Im Rahmen eines schulischen Projekts entstand an der Walter-Gropius-Schule eine Sitzbank, die handwerkliche Ausbildung mit einer klaren gesellschaftlichen Aussage verbindet. Anlass für die Umsetzung war die Teilnahme am Wettbewerb „Die Gelbe Hand“, der Auszubildende und Berufsschüler*innen dazu aufruft, kreative Zeichen gegen Rassismus und Rechtsextremismus sowie für ein solidarisches Miteinander zu setzen.
Die entworfene Bank greift diese Idee gestalterisch auf. Ein bewusst freigelassener Abschnitt der Sitzfläche bildet das zentrale Element des Entwurfs. Der fehlende Platz symbolisiert, dass Rassismus keinen Raum in unserer Gesellschaft haben darf. Verstärkt wird die Aussage durch die Rückenlehne, in die der Schriftzug „Kein Platz für Rassismus“ eingefräst ist. Gestaltung und Botschaft greifen dabei unmittelbar ineinander.
Die Ideenentwicklung erfolgte zunächst im Klassenverband. Auf Grundlage der entstandenen Entwürfe wurde anschließend das CNC-Programm eigenständig erstellt und auf der schuleigenen CNC-Maschine umgesetzt. In einem Arbeitsgang wurden sowohl die einzelnen Bauteile als auch der Schriftzug in die Rückenlehne gefräst. Nach der maschinellen Bearbeitung folgten Montagearbeiten sowie die Oberflächenbehandlung der Bauteile.
Bei der Materialwahl griffen die Beteiligten auf Kenntnisse aus der Tischler*innenausbildung zurück. Für die Bankbeine kamen Siebdruckplatten zum Einsatz, die sich durch ihre hohe Widerstandsfähigkeit und Witterungsbeständigkeit besonders für den Einsatz im Außenbereich eignen. Die Konstruktion wurde bewusst robust und langlebig ausgelegt, um eine langfristige Nutzung zu ermöglichen.
Die fertige Bank ist heute gut sichtbar auf dem Schulgelände platziert. Sie wird täglich von Schüler*innen, Lehrkräften und Besuchenden genutzt und erfüllt damit sowohl eine praktische als auch eine symbolische Funktion. Sie lädt zum Verweilen ein und vermittelt zugleich eine klare Haltung.

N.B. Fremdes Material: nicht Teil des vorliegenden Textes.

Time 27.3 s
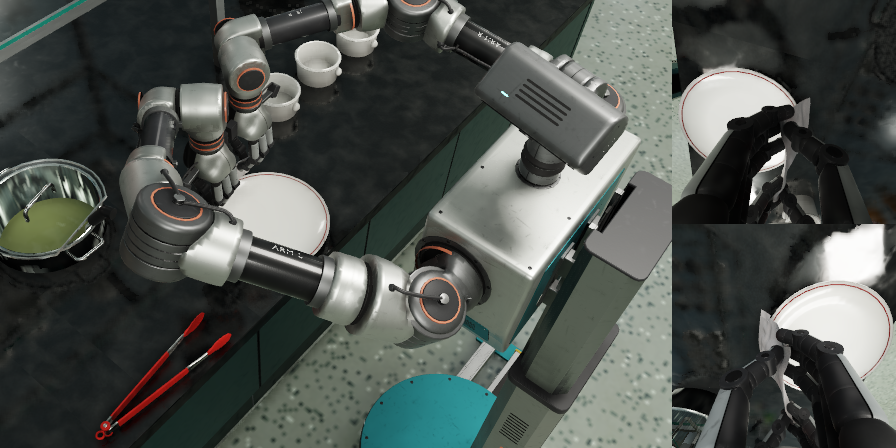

Als Teil des Netzwerks Schule ohne Rassismus – Schule mit Courage verbindet die Walter-Gropius-Schule mit diesem Projekt handwerkliche Ausbildung und gesellschaftliche Verantwortung. Die Bank steht im Schulalltag für Vielfalt, gegenseitige Achtung und ein deutliches „Nein“ zu Diskriminierung – und zeigt, wie handwerkliche Projekte auch über die Werkstatt hinaus Wirkung entfalten können.